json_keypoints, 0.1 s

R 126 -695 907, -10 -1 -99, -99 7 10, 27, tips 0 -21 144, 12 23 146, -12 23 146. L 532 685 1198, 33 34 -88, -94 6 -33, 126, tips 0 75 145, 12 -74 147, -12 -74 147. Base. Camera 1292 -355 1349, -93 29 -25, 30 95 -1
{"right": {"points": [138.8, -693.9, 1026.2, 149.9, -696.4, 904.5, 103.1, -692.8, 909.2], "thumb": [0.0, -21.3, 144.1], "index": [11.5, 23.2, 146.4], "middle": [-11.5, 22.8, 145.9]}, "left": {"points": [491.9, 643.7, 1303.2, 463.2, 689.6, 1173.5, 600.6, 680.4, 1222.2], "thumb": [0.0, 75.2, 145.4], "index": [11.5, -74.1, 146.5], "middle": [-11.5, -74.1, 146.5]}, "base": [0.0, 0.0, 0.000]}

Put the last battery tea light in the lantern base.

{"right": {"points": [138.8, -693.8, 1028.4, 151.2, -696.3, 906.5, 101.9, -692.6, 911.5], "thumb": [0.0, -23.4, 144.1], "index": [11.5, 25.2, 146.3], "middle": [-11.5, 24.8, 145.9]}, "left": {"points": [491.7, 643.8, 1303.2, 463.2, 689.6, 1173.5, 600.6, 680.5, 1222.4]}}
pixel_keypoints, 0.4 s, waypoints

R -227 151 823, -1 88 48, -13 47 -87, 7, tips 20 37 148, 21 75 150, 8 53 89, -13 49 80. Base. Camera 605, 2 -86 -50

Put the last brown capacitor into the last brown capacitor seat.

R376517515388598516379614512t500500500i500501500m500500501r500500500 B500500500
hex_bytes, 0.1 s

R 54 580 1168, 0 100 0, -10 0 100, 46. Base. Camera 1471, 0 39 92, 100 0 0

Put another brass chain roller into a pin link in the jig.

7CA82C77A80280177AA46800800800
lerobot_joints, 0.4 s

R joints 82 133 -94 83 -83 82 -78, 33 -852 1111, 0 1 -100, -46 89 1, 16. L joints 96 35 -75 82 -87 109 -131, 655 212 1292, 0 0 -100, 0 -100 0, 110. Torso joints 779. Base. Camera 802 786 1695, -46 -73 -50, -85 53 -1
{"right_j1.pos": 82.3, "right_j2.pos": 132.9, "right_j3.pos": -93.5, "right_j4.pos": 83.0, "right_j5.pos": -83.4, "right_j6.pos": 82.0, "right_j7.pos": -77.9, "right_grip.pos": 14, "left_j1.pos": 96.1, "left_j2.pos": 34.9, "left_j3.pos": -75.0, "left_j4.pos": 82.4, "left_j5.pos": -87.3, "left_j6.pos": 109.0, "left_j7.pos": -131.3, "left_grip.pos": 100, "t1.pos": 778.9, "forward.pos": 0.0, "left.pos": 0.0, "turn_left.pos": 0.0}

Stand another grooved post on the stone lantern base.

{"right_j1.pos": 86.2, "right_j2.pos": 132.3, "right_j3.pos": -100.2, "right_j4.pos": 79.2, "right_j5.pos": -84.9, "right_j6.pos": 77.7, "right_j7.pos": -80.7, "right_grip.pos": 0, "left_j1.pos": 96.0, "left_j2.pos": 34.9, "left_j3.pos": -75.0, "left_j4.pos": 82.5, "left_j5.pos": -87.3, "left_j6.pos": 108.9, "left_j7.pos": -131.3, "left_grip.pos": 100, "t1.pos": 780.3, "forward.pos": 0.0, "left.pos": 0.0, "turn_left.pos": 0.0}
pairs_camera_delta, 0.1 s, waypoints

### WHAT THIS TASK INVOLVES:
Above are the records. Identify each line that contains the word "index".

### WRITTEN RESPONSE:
{"right": {"points": [138.8, -693.9, 1026.2, 149.9, -696.4, 904.5, 103.1, -692.8, 909.2], "thumb": [0.0, -21.3, 144.1], "index": [11.5, 23.2, 146.4], "middle": [-11.5, 22.8, 145.9]}, "left": {"points": [491.9, 643.7, 1303.2, 463.2, 689.6, 1173.5, 600.6, 680.4, 1222.2], "thumb": [0.0, 75.2, 145.4], "index": [11.5, -74.1, 146.5], "middle": [-11.5, -74.1, 146.5]}, "base": [0.0, 0.0, 0.000]}
{"right": {"points": [138.8, -693.8, 1028.4, 151.2, -696.3, 906.5, 101.9, -692.6, 911.5], "thumb": [0.0, -23.4, 144.1], "index": [11.5, 25.2, 146.3], "middle": [-11.5, 24.8, 145.9]}, "left": {"points": [491.7, 643.8, 1303.2, 463.2, 689.6, 1173.5, 600.6, 680.5, 1222.4]}}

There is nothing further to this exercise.